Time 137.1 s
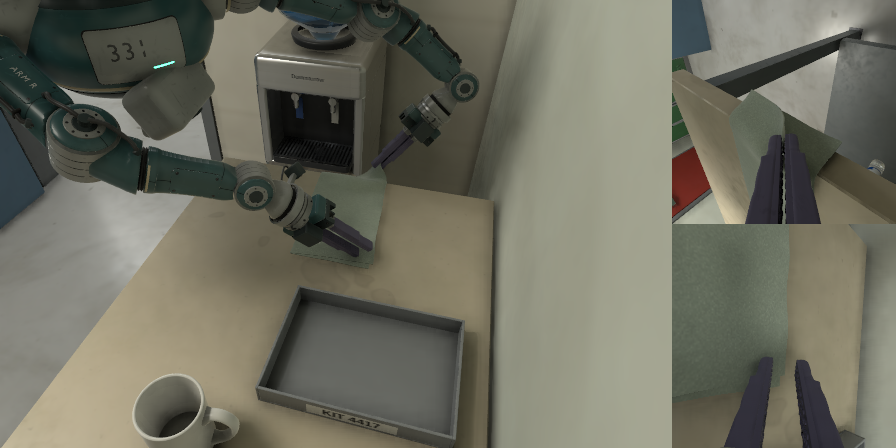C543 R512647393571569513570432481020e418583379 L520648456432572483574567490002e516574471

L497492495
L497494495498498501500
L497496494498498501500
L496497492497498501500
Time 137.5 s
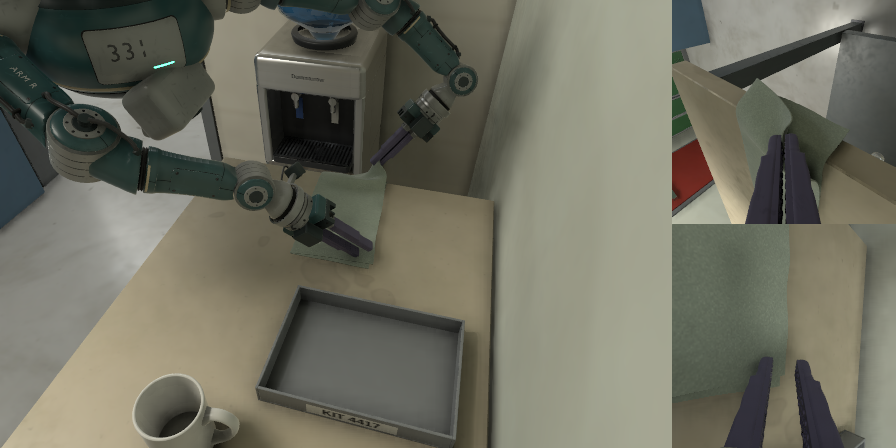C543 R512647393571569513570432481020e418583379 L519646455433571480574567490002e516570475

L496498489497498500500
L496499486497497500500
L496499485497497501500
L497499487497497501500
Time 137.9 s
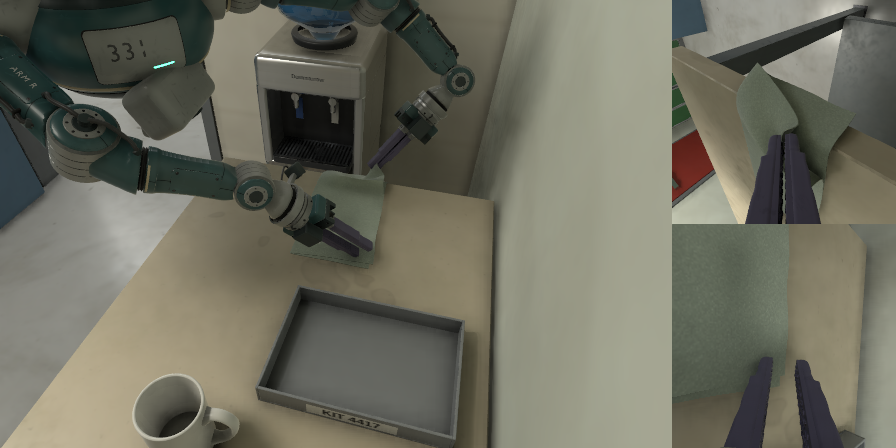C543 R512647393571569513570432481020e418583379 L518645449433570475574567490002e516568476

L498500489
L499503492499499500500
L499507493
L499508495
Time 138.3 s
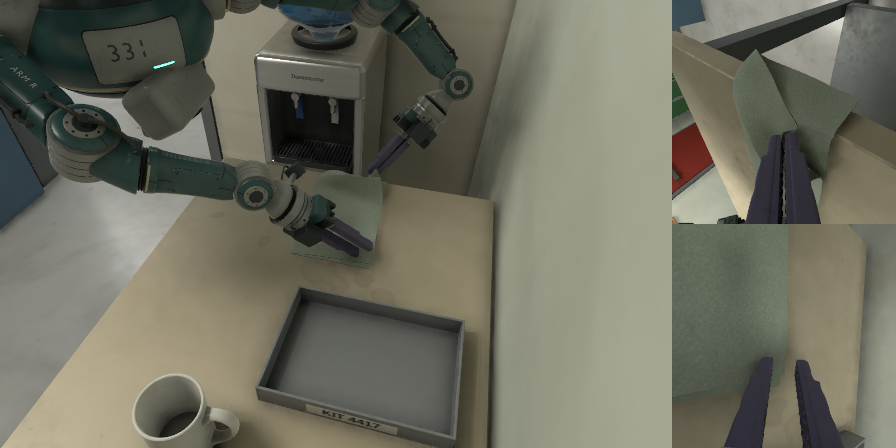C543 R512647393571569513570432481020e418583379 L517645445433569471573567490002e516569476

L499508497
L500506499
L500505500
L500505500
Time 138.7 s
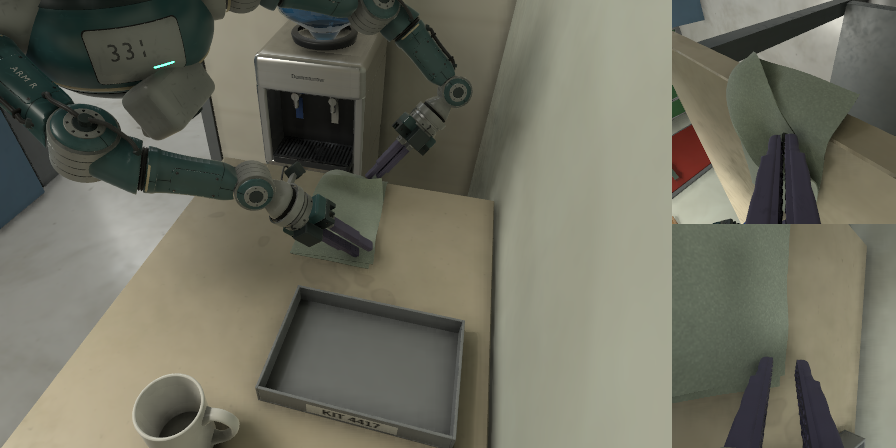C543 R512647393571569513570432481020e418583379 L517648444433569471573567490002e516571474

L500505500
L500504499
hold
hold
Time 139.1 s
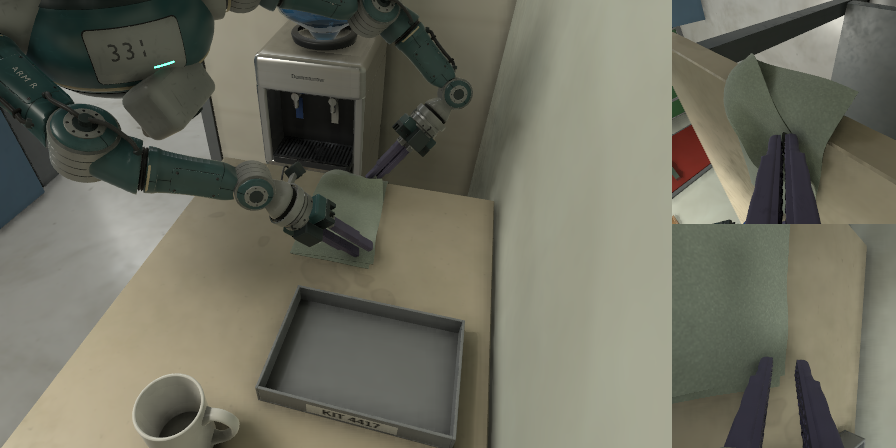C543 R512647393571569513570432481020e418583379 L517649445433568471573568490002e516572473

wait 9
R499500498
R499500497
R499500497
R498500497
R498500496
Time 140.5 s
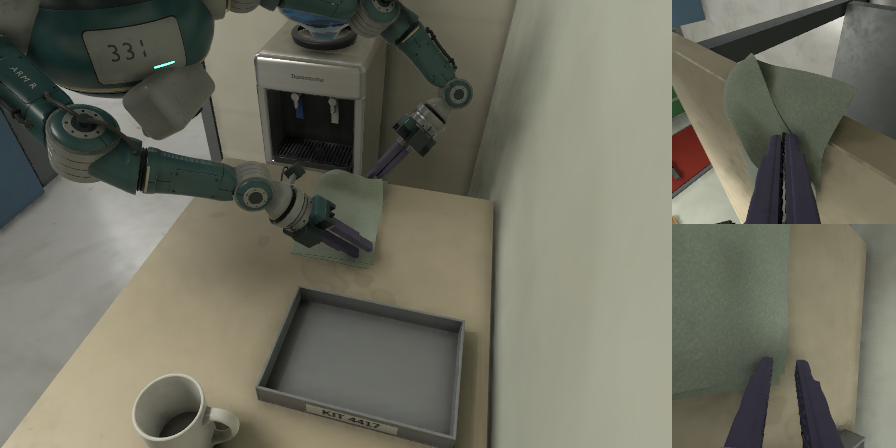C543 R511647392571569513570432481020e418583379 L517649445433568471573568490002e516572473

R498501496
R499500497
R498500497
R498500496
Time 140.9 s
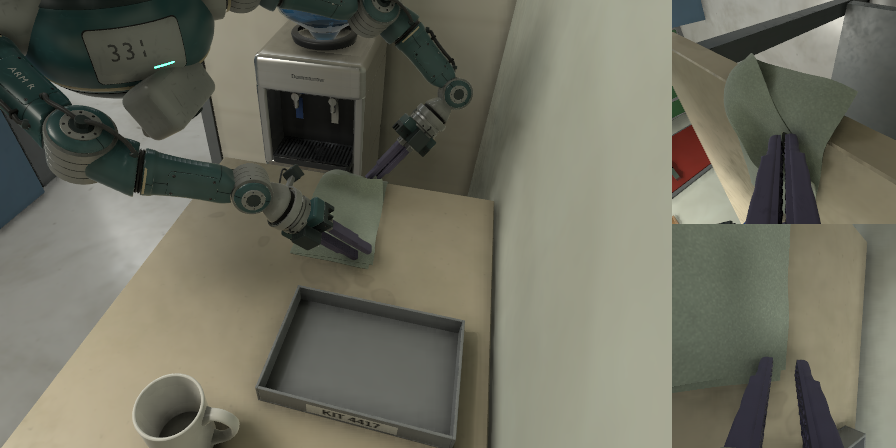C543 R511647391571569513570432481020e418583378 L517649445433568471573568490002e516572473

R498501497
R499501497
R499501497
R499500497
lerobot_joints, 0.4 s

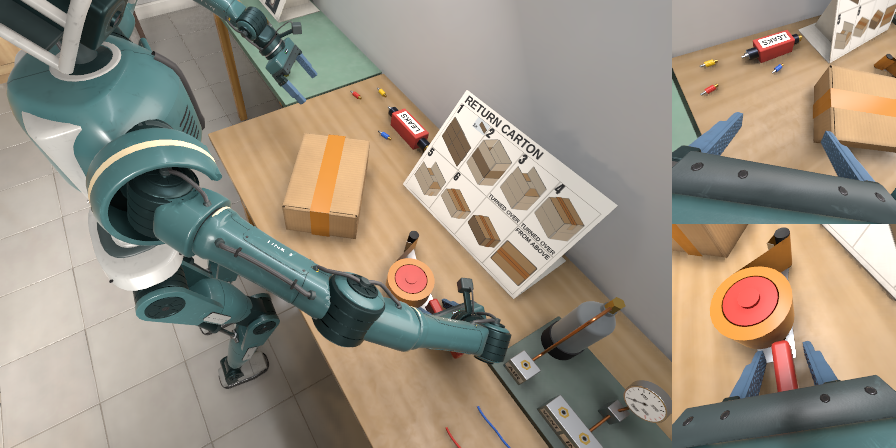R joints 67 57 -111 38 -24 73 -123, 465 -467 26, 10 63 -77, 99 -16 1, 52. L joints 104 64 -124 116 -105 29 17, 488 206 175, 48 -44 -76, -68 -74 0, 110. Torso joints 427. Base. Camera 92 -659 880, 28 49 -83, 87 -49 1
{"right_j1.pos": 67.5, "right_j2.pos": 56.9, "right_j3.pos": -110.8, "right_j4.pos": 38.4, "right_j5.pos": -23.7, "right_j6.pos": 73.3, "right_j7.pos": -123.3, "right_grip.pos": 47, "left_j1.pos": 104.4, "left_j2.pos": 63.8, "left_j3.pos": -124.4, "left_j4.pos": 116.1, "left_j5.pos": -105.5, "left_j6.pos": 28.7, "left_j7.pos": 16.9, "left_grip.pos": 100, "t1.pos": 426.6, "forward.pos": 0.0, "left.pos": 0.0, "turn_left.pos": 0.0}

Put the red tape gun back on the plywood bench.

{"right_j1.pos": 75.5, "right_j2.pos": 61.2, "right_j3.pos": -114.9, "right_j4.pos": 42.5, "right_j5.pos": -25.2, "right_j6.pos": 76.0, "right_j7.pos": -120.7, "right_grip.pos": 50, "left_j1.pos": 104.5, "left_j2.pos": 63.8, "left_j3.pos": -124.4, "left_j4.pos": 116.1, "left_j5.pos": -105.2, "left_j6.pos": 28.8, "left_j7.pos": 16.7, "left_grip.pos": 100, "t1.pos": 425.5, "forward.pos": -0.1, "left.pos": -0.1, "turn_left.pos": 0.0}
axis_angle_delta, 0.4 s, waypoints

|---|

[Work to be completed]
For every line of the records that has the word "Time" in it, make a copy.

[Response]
Time 137.1 s
Time 137.5 s
Time 137.9 s
Time 138.3 s
Time 138.7 s
Time 139.1 s
Time 140.5 s
Time 140.9 s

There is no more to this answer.